Saturday, January 22, 2011

Refugee Medicine

The medical care of refugees, which often (though not always) takes place in a low-resource setting,
has its own fellowship at Massachusetts General Hospital. Named for Dr. Thomas Durant, who won the Humanitarian Award from the United Nations in 1995, the Durant Fellowship in Refugee Medicine promises its fellows a "full and rewarding hands-on experience in the field," caring for victims of "war, disease, drought, poverty, or politics."

Please note the honesty in the brochure's wording. People who help disaster victims do it in part because it feels so rewarding to do so. But that fact should not detract from hard questions about whether what they are doing is right in the great scheme of things, and I don't see evidence in the Durant Fellowship's online materials that it teaches participants to ask those questions. (To be fair, I haven't interviewed Durant Fellowship leaders to learn more about its aims, so consider the following words to apply to humanitarian efforts in general rather than to that particular program.)

I am lucky enough to know firsthand that it feels great to help disaster victims. Last year I went off to Haiti a few months after the earthquake to work in a field hospital, and there I was surrounded by fellow volunteers who were intoxicated by the goodness of what we were all doing. It was a tremendously good experience, and we bonded over it like kids at summer camp.

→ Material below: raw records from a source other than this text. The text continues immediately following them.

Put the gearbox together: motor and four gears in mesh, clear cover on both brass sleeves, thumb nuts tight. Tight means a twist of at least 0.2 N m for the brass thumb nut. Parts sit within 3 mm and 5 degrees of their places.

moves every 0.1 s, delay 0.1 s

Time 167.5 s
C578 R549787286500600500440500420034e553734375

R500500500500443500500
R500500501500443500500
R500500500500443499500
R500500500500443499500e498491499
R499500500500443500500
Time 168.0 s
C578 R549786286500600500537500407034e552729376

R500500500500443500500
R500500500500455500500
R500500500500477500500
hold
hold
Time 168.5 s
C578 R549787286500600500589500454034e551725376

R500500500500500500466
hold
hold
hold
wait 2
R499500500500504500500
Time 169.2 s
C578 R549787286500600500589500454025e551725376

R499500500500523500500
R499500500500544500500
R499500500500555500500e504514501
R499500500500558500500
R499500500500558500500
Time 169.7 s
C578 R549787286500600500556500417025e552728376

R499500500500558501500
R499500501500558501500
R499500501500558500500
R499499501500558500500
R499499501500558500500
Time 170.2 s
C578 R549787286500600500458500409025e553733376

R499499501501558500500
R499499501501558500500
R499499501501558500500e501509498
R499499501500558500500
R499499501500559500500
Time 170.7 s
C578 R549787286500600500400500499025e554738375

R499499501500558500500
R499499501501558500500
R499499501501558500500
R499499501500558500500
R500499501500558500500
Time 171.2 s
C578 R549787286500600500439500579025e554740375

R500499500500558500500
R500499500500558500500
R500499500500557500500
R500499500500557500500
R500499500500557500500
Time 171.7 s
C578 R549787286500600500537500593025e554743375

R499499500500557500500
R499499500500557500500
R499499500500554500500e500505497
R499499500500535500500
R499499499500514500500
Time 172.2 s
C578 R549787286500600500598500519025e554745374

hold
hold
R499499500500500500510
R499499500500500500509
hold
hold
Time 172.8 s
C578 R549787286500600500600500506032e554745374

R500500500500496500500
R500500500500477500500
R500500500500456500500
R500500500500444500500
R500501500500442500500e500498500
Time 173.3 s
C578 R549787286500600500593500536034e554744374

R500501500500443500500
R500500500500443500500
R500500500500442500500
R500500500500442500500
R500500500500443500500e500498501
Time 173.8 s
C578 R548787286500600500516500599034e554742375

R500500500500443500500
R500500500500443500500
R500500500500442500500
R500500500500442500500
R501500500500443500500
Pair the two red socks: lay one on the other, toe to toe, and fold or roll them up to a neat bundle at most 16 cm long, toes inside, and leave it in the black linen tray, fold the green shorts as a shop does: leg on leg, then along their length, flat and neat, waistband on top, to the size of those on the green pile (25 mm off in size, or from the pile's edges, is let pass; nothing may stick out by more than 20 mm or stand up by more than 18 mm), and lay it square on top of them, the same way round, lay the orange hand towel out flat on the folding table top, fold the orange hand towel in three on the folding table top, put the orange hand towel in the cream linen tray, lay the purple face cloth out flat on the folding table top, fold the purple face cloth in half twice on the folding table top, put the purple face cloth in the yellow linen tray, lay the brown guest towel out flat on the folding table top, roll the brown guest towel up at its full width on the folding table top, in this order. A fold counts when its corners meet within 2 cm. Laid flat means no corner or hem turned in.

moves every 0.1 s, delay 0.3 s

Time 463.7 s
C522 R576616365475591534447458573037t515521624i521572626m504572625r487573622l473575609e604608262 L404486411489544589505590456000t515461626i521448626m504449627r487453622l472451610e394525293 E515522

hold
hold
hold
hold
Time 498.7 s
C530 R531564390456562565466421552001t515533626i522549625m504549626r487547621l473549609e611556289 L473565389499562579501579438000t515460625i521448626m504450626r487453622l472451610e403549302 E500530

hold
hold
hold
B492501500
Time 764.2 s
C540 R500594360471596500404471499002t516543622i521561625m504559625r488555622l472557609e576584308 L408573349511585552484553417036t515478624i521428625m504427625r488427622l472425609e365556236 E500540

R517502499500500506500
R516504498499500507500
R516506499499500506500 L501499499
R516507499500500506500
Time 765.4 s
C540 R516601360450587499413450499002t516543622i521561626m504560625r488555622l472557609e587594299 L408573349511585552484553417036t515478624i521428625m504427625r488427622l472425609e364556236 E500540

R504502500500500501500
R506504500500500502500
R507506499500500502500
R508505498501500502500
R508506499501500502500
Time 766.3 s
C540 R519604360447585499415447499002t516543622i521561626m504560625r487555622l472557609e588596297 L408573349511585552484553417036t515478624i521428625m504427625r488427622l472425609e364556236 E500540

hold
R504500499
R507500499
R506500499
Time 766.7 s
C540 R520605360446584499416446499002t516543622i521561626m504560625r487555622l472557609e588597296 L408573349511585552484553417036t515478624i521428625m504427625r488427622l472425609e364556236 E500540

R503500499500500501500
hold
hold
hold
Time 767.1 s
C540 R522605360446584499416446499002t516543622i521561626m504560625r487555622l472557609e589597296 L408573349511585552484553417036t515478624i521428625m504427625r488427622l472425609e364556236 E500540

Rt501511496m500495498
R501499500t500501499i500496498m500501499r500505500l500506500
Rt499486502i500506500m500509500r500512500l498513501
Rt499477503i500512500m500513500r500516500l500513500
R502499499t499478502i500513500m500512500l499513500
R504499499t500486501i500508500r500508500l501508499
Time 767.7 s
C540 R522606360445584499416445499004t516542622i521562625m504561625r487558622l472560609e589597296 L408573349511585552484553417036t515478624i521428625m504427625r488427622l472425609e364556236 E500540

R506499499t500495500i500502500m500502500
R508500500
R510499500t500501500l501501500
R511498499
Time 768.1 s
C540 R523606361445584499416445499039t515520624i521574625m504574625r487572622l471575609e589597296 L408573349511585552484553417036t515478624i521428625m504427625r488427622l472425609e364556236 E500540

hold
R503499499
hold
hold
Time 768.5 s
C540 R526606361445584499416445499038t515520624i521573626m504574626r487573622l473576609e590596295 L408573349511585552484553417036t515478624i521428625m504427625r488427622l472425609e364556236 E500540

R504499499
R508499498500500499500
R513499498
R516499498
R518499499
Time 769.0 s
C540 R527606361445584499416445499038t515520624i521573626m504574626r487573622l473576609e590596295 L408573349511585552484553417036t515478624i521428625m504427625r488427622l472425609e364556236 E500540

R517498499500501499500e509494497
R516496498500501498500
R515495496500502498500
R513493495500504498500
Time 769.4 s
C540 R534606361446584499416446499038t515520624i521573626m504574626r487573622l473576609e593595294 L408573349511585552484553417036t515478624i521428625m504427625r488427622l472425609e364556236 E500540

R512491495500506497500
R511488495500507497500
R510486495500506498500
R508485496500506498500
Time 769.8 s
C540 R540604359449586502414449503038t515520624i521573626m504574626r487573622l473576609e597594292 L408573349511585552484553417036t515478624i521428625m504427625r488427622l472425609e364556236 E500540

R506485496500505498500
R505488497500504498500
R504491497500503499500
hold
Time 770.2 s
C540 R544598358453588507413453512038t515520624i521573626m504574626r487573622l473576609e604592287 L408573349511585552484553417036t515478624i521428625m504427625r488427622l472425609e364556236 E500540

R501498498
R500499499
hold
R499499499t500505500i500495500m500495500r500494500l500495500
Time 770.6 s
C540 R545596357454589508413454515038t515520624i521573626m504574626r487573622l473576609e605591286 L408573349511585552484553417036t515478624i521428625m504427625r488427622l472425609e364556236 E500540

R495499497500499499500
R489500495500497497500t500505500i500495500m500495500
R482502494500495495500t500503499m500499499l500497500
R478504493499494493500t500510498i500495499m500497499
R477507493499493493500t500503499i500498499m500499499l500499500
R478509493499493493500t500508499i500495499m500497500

Yet there were definite downsides to what we were doing. I recall diagnosing a woman with diabetes and giving her a supply of antihyperglycemic medication, only to realize that when it ran out she might not be able to access any more. Nor did I have anyone to refer her to for long-term care. There were homeless children at the hospital who bonded week after week with new volunteers, only to dissolve in tears when it inevitably came time for the volunteers to go home.* And we were doing absolutely nothing to overcome the poverty, bad leadership, and environmental devastation that made Haitians so vulnerable to disaster in the first place. Perhaps that isn't our job--but the thought should humble us a little.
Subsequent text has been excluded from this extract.